No Fabry Disease in Patients Presenting with Isolated Small Fiber Neuropathy - PubMed (original) (raw)

No Fabry Disease in Patients Presenting with Isolated Small Fiber Neuropathy

Bianca T A de Greef et al. PLoS One. 2016.

Abstract

Objective: Screening for Fabry disease in patients with small fiber neuropathy has been suggested, especially since Fabry disease is potentially treatable. However, the diagnostic yield of testing for Fabry disease in isolated small fiber neuropathy patients has never been systematically investigated. Our aim is to determine the presence of Fabry disease in patients with small fiber neuropathy.

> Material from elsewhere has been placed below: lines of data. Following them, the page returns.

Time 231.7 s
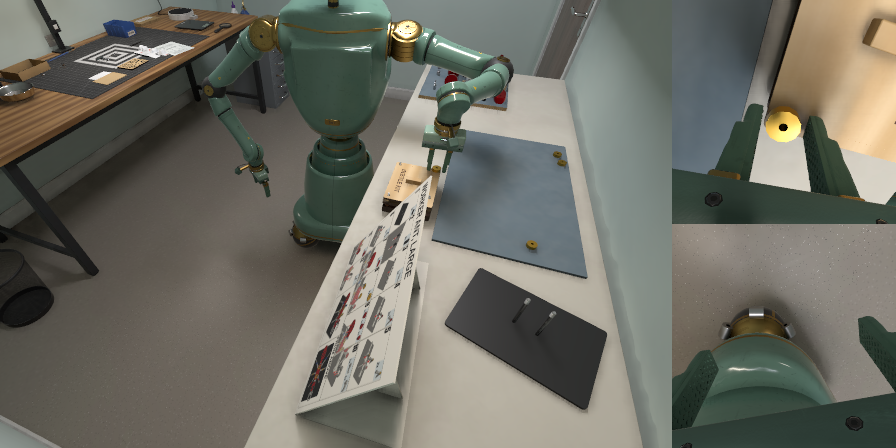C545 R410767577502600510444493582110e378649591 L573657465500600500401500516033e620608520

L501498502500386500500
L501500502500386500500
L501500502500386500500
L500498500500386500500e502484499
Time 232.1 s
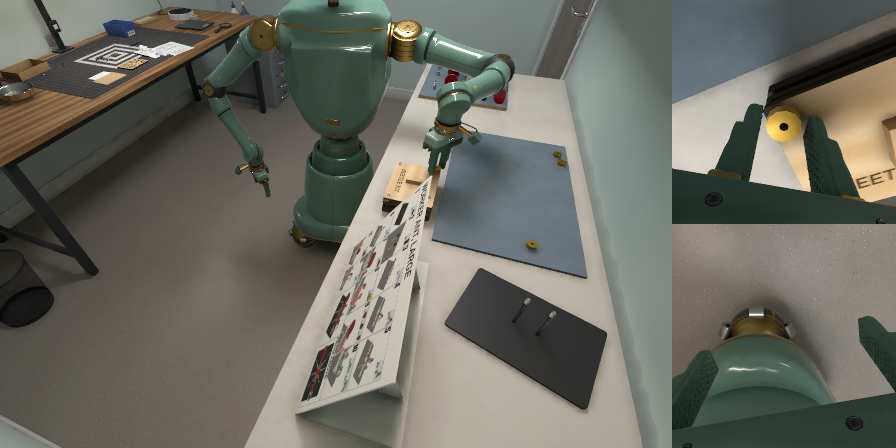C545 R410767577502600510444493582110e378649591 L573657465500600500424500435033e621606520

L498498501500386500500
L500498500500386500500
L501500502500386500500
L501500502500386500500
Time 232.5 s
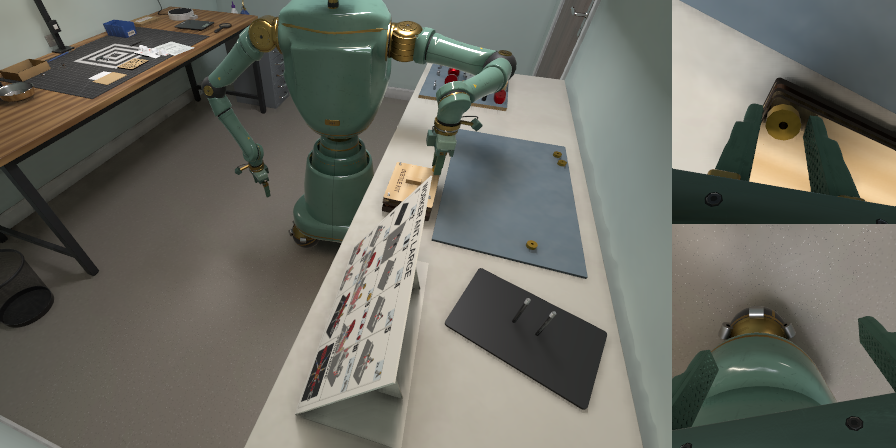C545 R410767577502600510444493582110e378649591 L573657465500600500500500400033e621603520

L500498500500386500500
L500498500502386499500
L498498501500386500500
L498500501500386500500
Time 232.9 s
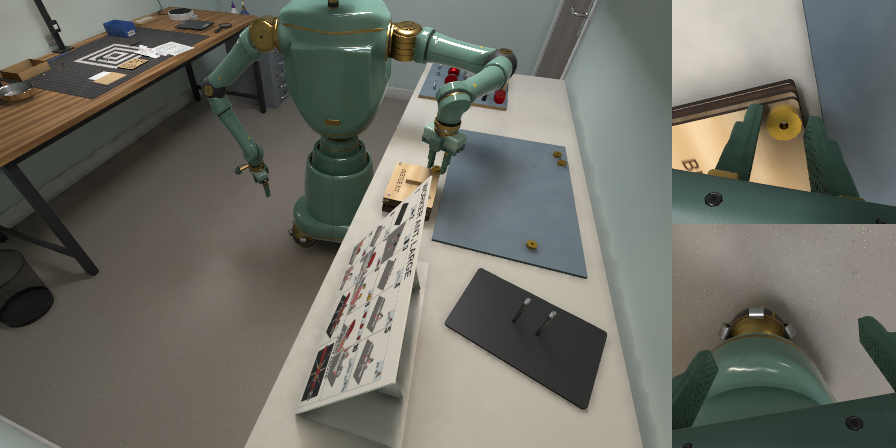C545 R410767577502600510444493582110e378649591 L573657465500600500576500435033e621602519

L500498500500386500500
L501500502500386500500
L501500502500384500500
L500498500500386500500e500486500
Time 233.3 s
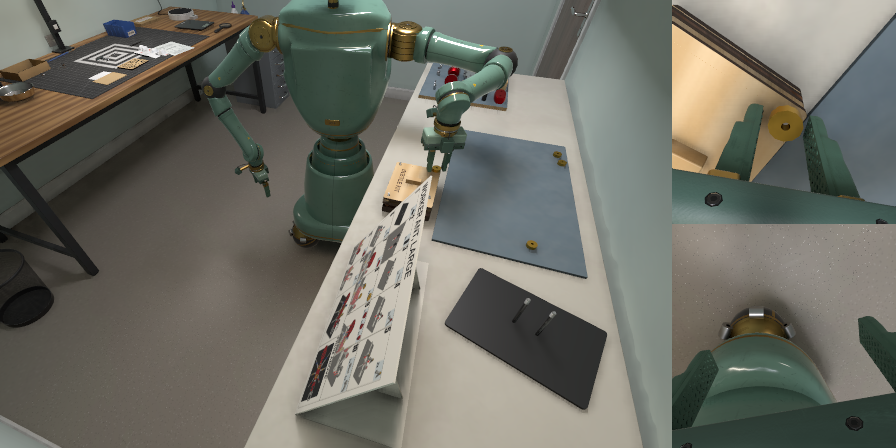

Methods: Patients referred to our institute, who met the criteria for isolated small fiber neuropathy were tested for Fabry disease by measurement of alpha-Galactosidase A activity in blood, lysosomal globotriaosylsphingosine in urine and analysis on possible GLA gene mutations.

Results: 725 patients diagnosed with small fiber neuropathy were screened for Fabry disease. No skin abnormalities were seen except for redness of the hands or feet in 30.9% of the patients. Alfa-Galactosidase A activity was tested in all 725 patients and showed diminished activity in eight patients. Lysosomal globotriaosylsphingosine was examined in 509 patients and was normal in all tested individuals. Screening of GLA for mutations was performed for 440 patients, including those with diminished α-Galactosidase A activity. Thirteen patients showed a GLA gene variant. One likely pathogenic variant was found in a female patient. The diagnosis Fabry disease could not be confirmed over time in this patient. Eventually none of the patients were diagnosed with Fabry disease.

Conclusions: In patients with isolated small fiber neuropathy, and no other signs compatible with Fabry disease, the diagnostic yield of testing for Fabry disease is extremely low. Testing for Fabry disease should be considered only in cases with additional characteristics, such as childhood onset, cardiovascular disease, renal failure, or typical skin lesions.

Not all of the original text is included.